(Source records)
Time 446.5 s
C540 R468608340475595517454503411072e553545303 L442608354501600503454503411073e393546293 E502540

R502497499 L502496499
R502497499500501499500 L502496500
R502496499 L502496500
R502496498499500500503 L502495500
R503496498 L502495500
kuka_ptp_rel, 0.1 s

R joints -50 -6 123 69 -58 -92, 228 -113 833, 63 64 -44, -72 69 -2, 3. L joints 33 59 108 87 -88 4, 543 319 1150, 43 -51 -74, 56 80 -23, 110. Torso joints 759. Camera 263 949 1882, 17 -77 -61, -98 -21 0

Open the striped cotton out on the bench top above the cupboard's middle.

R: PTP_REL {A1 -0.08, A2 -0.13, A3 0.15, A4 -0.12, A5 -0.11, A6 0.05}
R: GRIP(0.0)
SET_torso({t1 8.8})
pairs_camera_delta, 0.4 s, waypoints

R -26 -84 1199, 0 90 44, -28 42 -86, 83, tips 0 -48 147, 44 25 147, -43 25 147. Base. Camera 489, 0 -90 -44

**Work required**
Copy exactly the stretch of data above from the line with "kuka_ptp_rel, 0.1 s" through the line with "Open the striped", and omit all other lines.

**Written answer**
kuka_ptp_rel, 0.1 s

R joints -50 -6 123 69 -58 -92, 228 -113 833, 63 64 -44, -72 69 -2, 3. L joints 33 59 108 87 -88 4, 543 319 1150, 43 -51 -74, 56 80 -23, 110. Torso joints 759. Camera 263 949 1882, 17 -77 -61, -98 -21 0

Open the striped cotton out on the bench top above the cupboard's middle.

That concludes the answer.